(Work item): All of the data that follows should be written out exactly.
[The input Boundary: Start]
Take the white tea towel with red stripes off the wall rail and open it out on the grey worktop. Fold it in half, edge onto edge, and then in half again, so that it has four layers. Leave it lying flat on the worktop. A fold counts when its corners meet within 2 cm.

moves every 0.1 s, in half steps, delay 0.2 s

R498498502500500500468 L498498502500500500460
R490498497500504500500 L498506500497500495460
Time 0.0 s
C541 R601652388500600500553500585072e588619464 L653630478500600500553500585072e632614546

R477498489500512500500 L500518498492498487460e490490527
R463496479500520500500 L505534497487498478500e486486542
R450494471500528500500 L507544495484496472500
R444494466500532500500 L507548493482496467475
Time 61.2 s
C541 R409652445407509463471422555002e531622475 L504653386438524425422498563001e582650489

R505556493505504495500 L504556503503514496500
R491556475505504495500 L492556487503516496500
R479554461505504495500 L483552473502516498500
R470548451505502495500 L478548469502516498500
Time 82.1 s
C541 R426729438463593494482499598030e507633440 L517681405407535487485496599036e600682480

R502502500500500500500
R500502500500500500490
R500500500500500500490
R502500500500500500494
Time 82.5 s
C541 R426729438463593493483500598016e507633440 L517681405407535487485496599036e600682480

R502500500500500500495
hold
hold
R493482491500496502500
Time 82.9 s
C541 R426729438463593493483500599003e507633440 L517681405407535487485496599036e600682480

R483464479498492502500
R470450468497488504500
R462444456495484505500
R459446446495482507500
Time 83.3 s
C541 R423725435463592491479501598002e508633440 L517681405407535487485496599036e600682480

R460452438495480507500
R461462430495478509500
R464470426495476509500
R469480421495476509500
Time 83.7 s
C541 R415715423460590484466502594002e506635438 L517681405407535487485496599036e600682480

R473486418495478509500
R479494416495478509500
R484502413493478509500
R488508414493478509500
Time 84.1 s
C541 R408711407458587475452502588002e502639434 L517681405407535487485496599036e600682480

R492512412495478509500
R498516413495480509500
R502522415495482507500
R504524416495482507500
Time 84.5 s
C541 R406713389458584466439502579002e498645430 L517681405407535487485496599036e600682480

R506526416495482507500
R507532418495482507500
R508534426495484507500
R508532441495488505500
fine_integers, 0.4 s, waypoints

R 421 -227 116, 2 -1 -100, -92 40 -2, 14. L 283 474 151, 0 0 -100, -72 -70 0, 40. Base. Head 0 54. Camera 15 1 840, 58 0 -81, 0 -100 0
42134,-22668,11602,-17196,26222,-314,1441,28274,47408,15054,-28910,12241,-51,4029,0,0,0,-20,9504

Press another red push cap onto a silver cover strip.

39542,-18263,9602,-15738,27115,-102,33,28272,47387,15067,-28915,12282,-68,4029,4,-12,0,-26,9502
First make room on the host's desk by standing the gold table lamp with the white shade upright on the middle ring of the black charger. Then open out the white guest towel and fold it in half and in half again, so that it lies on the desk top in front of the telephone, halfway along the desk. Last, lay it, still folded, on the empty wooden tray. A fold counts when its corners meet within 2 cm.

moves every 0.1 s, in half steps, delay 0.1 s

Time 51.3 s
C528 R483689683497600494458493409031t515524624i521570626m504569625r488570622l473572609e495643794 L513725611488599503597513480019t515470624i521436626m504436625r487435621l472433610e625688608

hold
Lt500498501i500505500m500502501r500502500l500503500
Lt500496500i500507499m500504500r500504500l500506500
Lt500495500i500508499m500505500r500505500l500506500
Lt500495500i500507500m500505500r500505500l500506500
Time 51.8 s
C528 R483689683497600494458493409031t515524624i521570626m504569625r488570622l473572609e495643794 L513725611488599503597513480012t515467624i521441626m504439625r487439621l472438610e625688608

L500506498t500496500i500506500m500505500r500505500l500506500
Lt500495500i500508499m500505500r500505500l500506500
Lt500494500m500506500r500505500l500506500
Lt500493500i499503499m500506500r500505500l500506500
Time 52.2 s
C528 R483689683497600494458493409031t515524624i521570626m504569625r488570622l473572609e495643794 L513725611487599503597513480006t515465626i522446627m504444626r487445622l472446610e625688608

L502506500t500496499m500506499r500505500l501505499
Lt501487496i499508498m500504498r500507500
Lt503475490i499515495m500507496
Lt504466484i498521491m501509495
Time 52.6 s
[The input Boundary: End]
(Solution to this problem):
Take the white tea towel with red stripes off the wall rail and open it out on the grey worktop. Fold it in half, edge onto edge, and then in half again, so that it has four layers. Leave it lying flat on the worktop. A fold counts when its corners meet within 2 cm.

moves every 0.1 s, in half steps, delay 0.2 s

R498498502500500500468 L498498502500500500460
R490498497500504500500 L498506500497500495460
Time 0.0 s
C541 R601652388500600500553500585072e588619464 L653630478500600500553500585072e632614546

R477498489500512500500 L500518498492498487460e490490527
R463496479500520500500 L505534497487498478500e486486542
R450494471500528500500 L507544495484496472500
R444494466500532500500 L507548493482496467475
Time 61.2 s
C541 R409652445407509463471422555002e531622475 L504653386438524425422498563001e582650489

R505556493505504495500 L504556503503514496500
R491556475505504495500 L492556487503516496500
R479554461505504495500 L483552473502516498500
R470548451505502495500 L478548469502516498500
Time 82.1 s
C541 R426729438463593494482499598030e507633440 L517681405407535487485496599036e600682480

R502502500500500500500
R500502500500500500490
R500500500500500500490
R502500500500500500494
Time 82.5 s
C541 R426729438463593493483500598016e507633440 L517681405407535487485496599036e600682480

R502500500500500500495
hold
hold
R493482491500496502500
Time 82.9 s
C541 R426729438463593493483500599003e507633440 L517681405407535487485496599036e600682480

R483464479498492502500
R470450468497488504500
R462444456495484505500
R459446446495482507500
Time 83.3 s
C541 R423725435463592491479501598002e508633440 L517681405407535487485496599036e600682480

R460452438495480507500
R461462430495478509500
R464470426495476509500
R469480421495476509500
Time 83.7 s
C541 R415715423460590484466502594002e506635438 L517681405407535487485496599036e600682480

R473486418495478509500
R479494416495478509500
R484502413493478509500
R488508414493478509500
Time 84.1 s
C541 R408711407458587475452502588002e502639434 L517681405407535487485496599036e600682480

R492512412495478509500
R498516413495480509500
R502522415495482507500
R504524416495482507500
Time 84.5 s
C541 R406713389458584466439502579002e498645430 L517681405407535487485496599036e600682480

R506526416495482507500
R507532418495482507500
R508534426495484507500
R508532441495488505500
fine_integers, 0.4 s, waypoints

R 421 -227 116, 2 -1 -100, -92 40 -2, 14. L 283 474 151, 0 0 -100, -72 -70 0, 40. Base. Head 0 54. Camera 15 1 840, 58 0 -81, 0 -100 0
42134,-22668,11602,-17196,26222,-314,1441,28274,47408,15054,-28910,12241,-51,4029,0,0,0,-20,9504

Press another red push cap onto a silver cover strip.

39542,-18263,9602,-15738,27115,-102,33,28272,47387,15067,-28915,12282,-68,4029,4,-12,0,-26,9502
First make room on the host's desk by standing the gold table lamp with the white shade upright on the middle ring of the black charger. Then open out the white guest towel and fold it in half and in half again, so that it lies on the desk top in front of the telephone, halfway along the desk. Last, lay it, still folded, on the empty wooden tray. A fold counts when its corners meet within 2 cm.

moves every 0.1 s, in half steps, delay 0.1 s

Time 51.3 s
C528 R483689683497600494458493409031t515524624i521570626m504569625r488570622l473572609e495643794 L513725611488599503597513480019t515470624i521436626m504436625r487435621l472433610e625688608

hold
Lt500498501i500505500m500502501r500502500l500503500
Lt500496500i500507499m500504500r500504500l500506500
Lt500495500i500508499m500505500r500505500l500506500
Lt500495500i500507500m500505500r500505500l500506500
Time 51.8 s
C528 R483689683497600494458493409031t515524624i521570626m504569625r488570622l473572609e495643794 L513725611488599503597513480012t515467624i521441626m504439625r487439621l472438610e625688608

L500506498t500496500i500506500m500505500r500505500l500506500
Lt500495500i500508499m500505500r500505500l500506500
Lt500494500m500506500r500505500l500506500
Lt500493500i499503499m500506500r500505500l500506500
Time 52.2 s
C528 R483689683497600494458493409031t515524624i521570626m504569625r488570622l473572609e495643794 L513725611487599503597513480006t515465626i522446627m504444626r487445622l472446610e625688608

L502506500t500496499m500506499r500505500l501505499
Lt501487496i499508498m500504498r500507500
Lt503475490i499515495m500507496
Lt504466484i498521491m501509495
Time 52.6 s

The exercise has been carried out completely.